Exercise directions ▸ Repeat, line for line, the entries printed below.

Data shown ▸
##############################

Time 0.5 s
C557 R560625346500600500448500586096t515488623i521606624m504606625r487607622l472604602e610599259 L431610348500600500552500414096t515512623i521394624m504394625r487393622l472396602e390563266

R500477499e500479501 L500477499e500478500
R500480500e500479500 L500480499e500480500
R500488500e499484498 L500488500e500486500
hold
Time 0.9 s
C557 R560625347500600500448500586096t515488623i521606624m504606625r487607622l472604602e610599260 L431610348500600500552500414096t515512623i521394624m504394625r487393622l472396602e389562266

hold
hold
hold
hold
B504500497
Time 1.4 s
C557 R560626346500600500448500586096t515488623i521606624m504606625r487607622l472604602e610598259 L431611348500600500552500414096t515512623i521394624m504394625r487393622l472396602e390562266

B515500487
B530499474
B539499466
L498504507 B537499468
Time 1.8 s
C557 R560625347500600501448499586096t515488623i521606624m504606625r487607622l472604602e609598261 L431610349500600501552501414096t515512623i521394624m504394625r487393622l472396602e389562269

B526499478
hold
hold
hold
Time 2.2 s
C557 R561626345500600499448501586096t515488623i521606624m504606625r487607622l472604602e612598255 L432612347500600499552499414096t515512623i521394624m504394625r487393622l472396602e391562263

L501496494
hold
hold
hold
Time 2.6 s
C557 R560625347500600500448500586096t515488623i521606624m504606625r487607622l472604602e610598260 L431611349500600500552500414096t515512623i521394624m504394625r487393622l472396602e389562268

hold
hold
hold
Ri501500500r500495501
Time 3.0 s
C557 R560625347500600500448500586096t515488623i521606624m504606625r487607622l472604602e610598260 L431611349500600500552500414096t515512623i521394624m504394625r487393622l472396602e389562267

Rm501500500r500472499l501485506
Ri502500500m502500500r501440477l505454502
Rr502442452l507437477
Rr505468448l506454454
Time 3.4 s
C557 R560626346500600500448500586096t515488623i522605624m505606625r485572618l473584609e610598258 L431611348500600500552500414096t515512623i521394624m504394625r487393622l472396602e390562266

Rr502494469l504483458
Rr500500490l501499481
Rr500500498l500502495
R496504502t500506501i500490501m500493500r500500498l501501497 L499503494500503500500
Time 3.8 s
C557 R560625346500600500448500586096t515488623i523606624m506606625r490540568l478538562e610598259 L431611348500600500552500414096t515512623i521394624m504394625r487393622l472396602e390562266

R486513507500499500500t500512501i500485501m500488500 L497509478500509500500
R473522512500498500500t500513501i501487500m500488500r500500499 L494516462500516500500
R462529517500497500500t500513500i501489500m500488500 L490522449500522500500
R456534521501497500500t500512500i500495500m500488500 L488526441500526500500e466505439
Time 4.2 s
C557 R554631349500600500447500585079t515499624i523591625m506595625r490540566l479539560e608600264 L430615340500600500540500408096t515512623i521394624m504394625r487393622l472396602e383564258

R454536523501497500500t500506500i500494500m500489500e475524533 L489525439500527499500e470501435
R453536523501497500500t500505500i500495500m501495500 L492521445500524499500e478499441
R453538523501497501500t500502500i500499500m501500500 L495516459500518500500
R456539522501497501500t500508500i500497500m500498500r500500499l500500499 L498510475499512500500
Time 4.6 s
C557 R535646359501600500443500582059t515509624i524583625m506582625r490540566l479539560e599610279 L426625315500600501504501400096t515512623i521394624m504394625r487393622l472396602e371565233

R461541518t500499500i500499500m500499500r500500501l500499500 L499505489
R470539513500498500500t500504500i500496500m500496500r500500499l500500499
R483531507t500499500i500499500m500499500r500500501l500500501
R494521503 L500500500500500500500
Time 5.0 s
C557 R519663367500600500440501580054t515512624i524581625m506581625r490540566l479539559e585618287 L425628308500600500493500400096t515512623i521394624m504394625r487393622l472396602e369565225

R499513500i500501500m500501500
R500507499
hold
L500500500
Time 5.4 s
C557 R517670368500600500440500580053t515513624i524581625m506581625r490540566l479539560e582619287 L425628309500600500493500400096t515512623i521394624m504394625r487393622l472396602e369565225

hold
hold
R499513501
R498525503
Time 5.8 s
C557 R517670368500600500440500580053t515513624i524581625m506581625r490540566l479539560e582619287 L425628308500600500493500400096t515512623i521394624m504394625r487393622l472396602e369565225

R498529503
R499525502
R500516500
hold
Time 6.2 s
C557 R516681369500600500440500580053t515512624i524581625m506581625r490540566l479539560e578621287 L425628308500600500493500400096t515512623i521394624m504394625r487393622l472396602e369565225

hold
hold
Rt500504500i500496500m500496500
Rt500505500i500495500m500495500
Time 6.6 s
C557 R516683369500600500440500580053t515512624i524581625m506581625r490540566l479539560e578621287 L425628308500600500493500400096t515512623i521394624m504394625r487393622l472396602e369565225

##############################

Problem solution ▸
Time 0.5 s
C557 R560625346500600500448500586096t515488623i521606624m504606625r487607622l472604602e610599259 L431610348500600500552500414096t515512623i521394624m504394625r487393622l472396602e390563266

R500477499e500479501 L500477499e500478500
R500480500e500479500 L500480499e500480500
R500488500e499484498 L500488500e500486500
hold
Time 0.9 s
C557 R560625347500600500448500586096t515488623i521606624m504606625r487607622l472604602e610599260 L431610348500600500552500414096t515512623i521394624m504394625r487393622l472396602e389562266

hold
hold
hold
hold
B504500497
Time 1.4 s
C557 R560626346500600500448500586096t515488623i521606624m504606625r487607622l472604602e610598259 L431611348500600500552500414096t515512623i521394624m504394625r487393622l472396602e390562266

B515500487
B530499474
B539499466
L498504507 B537499468
Time 1.8 s
C557 R560625347500600501448499586096t515488623i521606624m504606625r487607622l472604602e609598261 L431610349500600501552501414096t515512623i521394624m504394625r487393622l472396602e389562269

B526499478
hold
hold
hold
Time 2.2 s
C557 R561626345500600499448501586096t515488623i521606624m504606625r487607622l472604602e612598255 L432612347500600499552499414096t515512623i521394624m504394625r487393622l472396602e391562263

L501496494
hold
hold
hold
Time 2.6 s
C557 R560625347500600500448500586096t515488623i521606624m504606625r487607622l472604602e610598260 L431611349500600500552500414096t515512623i521394624m504394625r487393622l472396602e389562268

hold
hold
hold
Ri501500500r500495501
Time 3.0 s
C557 R560625347500600500448500586096t515488623i521606624m504606625r487607622l472604602e610598260 L431611349500600500552500414096t515512623i521394624m504394625r487393622l472396602e389562267

Rm501500500r500472499l501485506
Ri502500500m502500500r501440477l505454502
Rr502442452l507437477
Rr505468448l506454454
Time 3.4 s
C557 R560626346500600500448500586096t515488623i522605624m505606625r485572618l473584609e610598258 L431611348500600500552500414096t515512623i521394624m504394625r487393622l472396602e390562266

Rr502494469l504483458
Rr500500490l501499481
Rr500500498l500502495
R496504502t500506501i500490501m500493500r500500498l501501497 L499503494500503500500
Time 3.8 s
C557 R560625346500600500448500586096t515488623i523606624m506606625r490540568l478538562e610598259 L431611348500600500552500414096t515512623i521394624m504394625r487393622l472396602e390562266

R486513507500499500500t500512501i500485501m500488500 L497509478500509500500
R473522512500498500500t500513501i501487500m500488500r500500499 L494516462500516500500
R462529517500497500500t500513500i501489500m500488500 L490522449500522500500
R456534521501497500500t500512500i500495500m500488500 L488526441500526500500e466505439
Time 4.2 s
C557 R554631349500600500447500585079t515499624i523591625m506595625r490540566l479539560e608600264 L430615340500600500540500408096t515512623i521394624m504394625r487393622l472396602e383564258

R454536523501497500500t500506500i500494500m500489500e475524533 L489525439500527499500e470501435
R453536523501497500500t500505500i500495500m501495500 L492521445500524499500e478499441
R453538523501497501500t500502500i500499500m501500500 L495516459500518500500
R456539522501497501500t500508500i500497500m500498500r500500499l500500499 L498510475499512500500
Time 4.6 s
C557 R535646359501600500443500582059t515509624i524583625m506582625r490540566l479539560e599610279 L426625315500600501504501400096t515512623i521394624m504394625r487393622l472396602e371565233

R461541518t500499500i500499500m500499500r500500501l500499500 L499505489
R470539513500498500500t500504500i500496500m500496500r500500499l500500499
R483531507t500499500i500499500m500499500r500500501l500500501
R494521503 L500500500500500500500
Time 5.0 s
C557 R519663367500600500440501580054t515512624i524581625m506581625r490540566l479539559e585618287 L425628308500600500493500400096t515512623i521394624m504394625r487393622l472396602e369565225

R499513500i500501500m500501500
R500507499
hold
L500500500
Time 5.4 s
C557 R517670368500600500440500580053t515513624i524581625m506581625r490540566l479539560e582619287 L425628309500600500493500400096t515512623i521394624m504394625r487393622l472396602e369565225

hold
hold
R499513501
R498525503
Time 5.8 s
C557 R517670368500600500440500580053t515513624i524581625m506581625r490540566l479539560e582619287 L425628308500600500493500400096t515512623i521394624m504394625r487393622l472396602e369565225

R498529503
R499525502
R500516500
hold
Time 6.2 s
C557 R516681369500600500440500580053t515512624i524581625m506581625r490540566l479539560e578621287 L425628308500600500493500400096t515512623i521394624m504394625r487393622l472396602e369565225

hold
hold
Rt500504500i500496500m500496500
Rt500505500i500495500m500495500
Time 6.6 s
C557 R516683369500600500440500580053t515512624i524581625m506581625r490540566l479539560e578621287 L425628308500600500493500400096t515512623i521394624m504394625r487393622l472396602e369565225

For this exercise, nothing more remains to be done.